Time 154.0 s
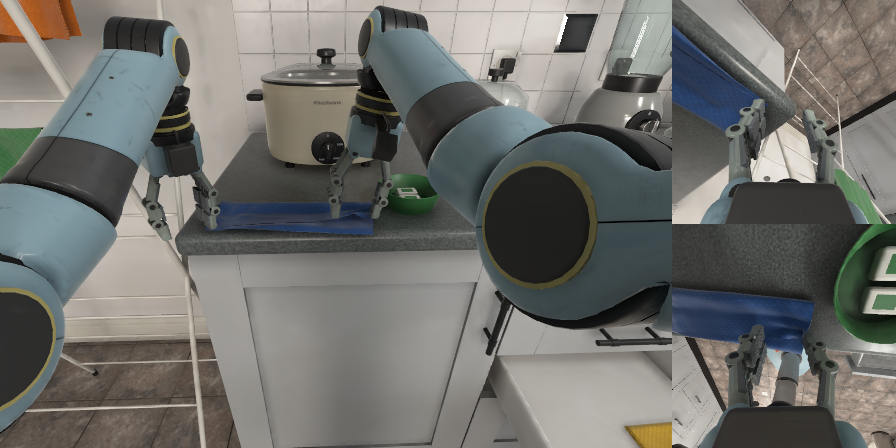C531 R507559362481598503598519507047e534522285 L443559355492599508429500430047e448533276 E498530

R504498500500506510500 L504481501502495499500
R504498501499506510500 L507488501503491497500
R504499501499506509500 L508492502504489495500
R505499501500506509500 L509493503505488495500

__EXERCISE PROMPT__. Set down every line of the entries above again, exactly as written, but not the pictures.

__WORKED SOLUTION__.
Time 154.0 s
C531 R507559362481598503598519507047e534522285 L443559355492599508429500430047e448533276 E498530

R504498500500506510500 L504481501502495499500
R504498501499506510500 L507488501503491497500
R504499501499506509500 L508492502504489495500
R505499501500506509500 L509493503505488495500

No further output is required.